How the map will work

The LungMAP team includes researchers from universities, federal laboratories, and corporations who work through a nationwide consortium of four research centers, a data coordinating center, and a human tissue repository that collects and preserves human lungs, donated for research when not eligible for transplantation, for mapping. Information is shared with the wide community of lung researchers through a centralized website, www.LungMAP.net. As experimental data accumulates, the features of the website will expand.

Researchers will then have access to both data and tissue specimens from diseased and normal lungs so they can ask questions about them from the convenience of their computer screen, with options to input information and compare with their own data as well. These interactive features will allow identification of defective genes and disease biomarkers in order to find new diagnostic and therapeutic approaches faster and more efficiently than individual scientists working independently. LungMAP will also allow scientists to view 3D images of the lung and zoom in on structures of interest—even at the cellular level—to get a better understanding of how the lung works.

Jeffrey Whitsett, M.D., co-director of the Perinatal Institute at Cincinnati Children’s Hospital Medical Center and chair of the LungMAP Steering Committee, says the project has similarities to the widely-used Google Maps application. But instead of entering addresses into a search engine, researchers will provide “bioinformatics,” or biological data such as DNA sequences and proteins.

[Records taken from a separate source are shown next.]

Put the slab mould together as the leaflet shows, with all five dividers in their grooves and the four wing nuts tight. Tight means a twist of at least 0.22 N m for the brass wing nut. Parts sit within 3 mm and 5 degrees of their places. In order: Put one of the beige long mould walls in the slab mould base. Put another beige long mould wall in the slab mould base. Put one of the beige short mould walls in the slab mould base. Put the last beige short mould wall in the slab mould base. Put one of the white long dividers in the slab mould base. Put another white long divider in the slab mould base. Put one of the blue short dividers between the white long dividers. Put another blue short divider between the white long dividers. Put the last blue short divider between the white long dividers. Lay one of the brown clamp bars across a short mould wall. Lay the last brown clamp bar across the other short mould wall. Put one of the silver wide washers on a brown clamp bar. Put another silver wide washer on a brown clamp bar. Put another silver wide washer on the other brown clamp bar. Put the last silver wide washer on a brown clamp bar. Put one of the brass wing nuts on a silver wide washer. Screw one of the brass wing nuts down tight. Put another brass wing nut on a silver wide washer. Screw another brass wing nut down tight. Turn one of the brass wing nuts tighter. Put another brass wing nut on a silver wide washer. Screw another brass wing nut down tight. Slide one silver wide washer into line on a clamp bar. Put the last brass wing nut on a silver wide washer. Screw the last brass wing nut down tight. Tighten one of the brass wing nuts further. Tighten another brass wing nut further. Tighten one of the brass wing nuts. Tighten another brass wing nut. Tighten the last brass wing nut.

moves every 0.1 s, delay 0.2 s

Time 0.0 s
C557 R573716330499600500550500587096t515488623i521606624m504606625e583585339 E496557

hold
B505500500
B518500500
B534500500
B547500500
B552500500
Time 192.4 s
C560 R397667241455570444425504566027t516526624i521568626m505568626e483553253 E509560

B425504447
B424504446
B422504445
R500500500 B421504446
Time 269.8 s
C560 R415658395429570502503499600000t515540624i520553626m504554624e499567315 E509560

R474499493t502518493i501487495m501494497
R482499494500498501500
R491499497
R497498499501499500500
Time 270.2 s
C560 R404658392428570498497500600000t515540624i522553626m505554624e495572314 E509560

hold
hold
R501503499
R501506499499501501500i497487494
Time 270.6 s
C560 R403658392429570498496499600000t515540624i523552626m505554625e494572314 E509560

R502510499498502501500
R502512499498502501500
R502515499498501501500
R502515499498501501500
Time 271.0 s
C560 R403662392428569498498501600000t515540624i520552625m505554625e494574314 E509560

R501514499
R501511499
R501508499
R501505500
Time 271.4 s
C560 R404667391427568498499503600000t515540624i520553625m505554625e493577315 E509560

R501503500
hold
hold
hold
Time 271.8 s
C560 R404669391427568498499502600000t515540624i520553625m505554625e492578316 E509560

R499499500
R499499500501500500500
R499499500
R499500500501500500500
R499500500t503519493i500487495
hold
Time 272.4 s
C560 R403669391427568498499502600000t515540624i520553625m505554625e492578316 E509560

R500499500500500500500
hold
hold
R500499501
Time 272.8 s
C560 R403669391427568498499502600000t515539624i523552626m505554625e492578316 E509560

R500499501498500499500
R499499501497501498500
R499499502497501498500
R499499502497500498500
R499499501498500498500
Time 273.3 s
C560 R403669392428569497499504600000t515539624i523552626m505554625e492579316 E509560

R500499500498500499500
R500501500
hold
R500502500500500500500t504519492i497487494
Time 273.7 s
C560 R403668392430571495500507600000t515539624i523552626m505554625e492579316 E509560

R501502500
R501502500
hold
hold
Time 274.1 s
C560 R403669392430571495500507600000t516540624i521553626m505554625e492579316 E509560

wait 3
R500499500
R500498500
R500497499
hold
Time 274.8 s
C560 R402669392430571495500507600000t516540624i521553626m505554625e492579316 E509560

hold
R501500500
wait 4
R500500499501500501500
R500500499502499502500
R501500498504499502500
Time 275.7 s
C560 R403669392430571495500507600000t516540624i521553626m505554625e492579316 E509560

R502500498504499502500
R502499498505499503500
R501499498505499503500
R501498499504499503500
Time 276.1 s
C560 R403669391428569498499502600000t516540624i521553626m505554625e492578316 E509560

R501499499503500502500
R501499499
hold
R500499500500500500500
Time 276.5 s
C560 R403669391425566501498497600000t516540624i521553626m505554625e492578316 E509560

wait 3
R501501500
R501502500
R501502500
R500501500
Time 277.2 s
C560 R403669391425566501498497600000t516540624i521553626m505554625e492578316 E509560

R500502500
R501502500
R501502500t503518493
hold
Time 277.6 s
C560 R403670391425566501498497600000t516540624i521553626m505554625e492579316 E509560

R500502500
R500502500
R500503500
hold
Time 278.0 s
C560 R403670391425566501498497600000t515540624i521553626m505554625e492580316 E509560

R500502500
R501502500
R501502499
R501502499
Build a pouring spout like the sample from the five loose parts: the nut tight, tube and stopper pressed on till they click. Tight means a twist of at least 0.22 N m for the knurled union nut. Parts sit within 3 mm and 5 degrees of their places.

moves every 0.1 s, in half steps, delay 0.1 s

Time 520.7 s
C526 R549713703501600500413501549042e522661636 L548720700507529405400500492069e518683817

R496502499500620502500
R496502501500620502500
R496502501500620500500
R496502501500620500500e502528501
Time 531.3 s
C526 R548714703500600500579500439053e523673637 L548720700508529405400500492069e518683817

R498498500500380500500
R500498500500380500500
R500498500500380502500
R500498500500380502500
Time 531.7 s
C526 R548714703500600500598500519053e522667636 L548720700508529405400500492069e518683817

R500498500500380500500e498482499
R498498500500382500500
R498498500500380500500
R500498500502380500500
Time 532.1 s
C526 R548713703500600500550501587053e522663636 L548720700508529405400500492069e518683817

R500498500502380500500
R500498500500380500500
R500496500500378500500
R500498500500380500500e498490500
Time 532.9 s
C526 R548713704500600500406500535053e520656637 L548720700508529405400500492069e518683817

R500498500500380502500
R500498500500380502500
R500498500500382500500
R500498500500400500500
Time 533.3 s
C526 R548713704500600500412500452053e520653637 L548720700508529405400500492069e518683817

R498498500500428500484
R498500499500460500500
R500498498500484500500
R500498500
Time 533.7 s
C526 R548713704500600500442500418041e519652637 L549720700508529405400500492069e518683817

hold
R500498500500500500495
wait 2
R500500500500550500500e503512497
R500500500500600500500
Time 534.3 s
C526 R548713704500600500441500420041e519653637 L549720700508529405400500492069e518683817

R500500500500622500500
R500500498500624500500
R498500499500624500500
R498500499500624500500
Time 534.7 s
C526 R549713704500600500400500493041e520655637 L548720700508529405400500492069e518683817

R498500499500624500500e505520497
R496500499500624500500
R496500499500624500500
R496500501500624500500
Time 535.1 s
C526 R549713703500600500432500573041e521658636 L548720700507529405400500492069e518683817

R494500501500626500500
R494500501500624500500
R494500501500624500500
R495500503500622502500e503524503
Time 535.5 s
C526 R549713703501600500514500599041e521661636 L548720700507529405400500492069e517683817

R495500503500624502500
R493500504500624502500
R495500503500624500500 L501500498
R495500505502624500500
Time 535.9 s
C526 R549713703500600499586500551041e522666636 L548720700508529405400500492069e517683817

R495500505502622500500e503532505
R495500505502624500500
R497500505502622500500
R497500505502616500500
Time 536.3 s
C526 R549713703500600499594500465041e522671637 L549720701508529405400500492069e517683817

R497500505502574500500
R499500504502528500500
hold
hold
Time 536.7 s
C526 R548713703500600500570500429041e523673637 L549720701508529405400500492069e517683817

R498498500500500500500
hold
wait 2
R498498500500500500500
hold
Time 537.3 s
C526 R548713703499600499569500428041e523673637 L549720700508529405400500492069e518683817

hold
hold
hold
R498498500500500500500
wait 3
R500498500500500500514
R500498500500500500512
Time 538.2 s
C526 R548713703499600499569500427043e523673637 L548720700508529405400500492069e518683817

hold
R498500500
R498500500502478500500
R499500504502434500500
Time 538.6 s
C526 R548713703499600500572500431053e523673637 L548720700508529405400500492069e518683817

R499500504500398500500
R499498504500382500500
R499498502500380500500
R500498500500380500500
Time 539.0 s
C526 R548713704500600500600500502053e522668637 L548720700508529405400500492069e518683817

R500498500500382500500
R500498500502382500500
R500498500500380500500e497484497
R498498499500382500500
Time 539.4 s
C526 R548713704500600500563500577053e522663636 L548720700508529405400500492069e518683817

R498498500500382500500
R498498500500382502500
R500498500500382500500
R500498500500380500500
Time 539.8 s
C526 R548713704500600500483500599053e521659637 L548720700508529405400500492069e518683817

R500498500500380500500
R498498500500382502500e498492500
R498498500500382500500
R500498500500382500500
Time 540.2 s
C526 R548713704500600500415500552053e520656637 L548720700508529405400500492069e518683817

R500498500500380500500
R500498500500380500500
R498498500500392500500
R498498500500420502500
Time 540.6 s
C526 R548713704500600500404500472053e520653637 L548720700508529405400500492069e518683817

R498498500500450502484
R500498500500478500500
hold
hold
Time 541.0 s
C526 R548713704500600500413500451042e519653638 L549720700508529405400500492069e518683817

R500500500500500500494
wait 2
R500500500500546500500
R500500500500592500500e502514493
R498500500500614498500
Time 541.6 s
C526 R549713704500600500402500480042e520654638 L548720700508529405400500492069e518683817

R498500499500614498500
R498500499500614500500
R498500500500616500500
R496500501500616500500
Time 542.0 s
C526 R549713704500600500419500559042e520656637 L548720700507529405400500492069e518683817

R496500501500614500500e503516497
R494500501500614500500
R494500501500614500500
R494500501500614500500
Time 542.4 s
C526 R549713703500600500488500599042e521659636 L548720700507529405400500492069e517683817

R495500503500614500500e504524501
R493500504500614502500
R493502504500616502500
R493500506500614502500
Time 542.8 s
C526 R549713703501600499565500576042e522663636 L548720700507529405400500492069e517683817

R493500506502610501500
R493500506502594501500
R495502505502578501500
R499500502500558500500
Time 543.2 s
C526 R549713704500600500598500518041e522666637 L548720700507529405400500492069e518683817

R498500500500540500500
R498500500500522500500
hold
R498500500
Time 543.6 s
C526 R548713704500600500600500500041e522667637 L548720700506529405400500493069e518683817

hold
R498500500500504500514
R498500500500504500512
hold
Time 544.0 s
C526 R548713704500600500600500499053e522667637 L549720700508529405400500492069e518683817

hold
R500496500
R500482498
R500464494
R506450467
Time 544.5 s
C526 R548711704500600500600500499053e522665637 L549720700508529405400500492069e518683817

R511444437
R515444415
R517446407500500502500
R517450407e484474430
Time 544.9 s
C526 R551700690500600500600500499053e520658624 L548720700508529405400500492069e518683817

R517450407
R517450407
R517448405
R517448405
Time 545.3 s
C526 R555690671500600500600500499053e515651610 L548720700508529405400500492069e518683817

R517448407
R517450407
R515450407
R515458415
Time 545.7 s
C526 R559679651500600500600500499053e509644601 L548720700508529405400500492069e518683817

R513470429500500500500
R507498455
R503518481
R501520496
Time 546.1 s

Screenshot of the homepage from www.LungMAP.net website
This screenshot shows the homepage from www.LungMAP.net. Source: LungMAP Team; NHLBI

“The power of LungMAP is really in this bioinformatics,” says Whitsett, who has studied lung disease for the past 40 years. “Researchers can insert complex biological data to understand structures, locations, cell types, what the cell is making, what the cell is doing, and how it interacts.” He says LungMAP also will help scientists to do research much faster than was possible even five years ago. “It’s a wonderful tool to study lung disease.”

Accomplishments

The project already is bearing fruit.  Researchers have produced nearly 100 research papers using LungMAP data. One study provided new insights into the how lung cells interact with the immune system. Another study provided new insights into how mammals adapt to breathing air after birth. 

Other notable accomplishments of LungMAP so far include:

  • Insights into the molecular and cellular interactions that result in alveologenesis, the complex process in which the lungs first develop their tiny balloon-like clusters of air sacs called alveoli 
  • First-of-its-kind single-cell transcriptomes and near single-cell proteomes of the developing lung, which involves examination of genes and proteins expressed at the level of individual cells
  • Identification of novel protein markers for the 40 known major lung cell types in humans
  • Development of a variety of tools for data annotation, integrated data analysis, and enhanced sharing with the research community
  • High-resolution 3D imaging of the structure of the alveoli – beyond the reach of computerized tomography (CT) or magnetic resonance imaging (MRI)
  • In vitro testing of isolated, purified, differentiated primary pediatric lung cells for responses to viral infections, oxygen, and e-cigarette vapors
     

As LungMAP enters its second phase, researchers say they are optimistic about its success in helping to understand the broad spectrum of lung diseases that affect millions of people worldwide. Many are hopeful that the powerful tool will take its place alongside other lung disease research tools now in use, including new imaging techniques, state-of-the-art genomics research, and well-designed clinical trials that have become a cornerstone of NHLBI’s research efforts. 

“LungMAP is a promising, cutting-edge project that could provide transformative research information for decades to come,” says James Kiley, Ph.D., director of NHLBI’s Division of Lung Diseases. “Fifty years from now, it’s conceivable that LungMAP will be remembered as one of the turning points in respiratory disease research.”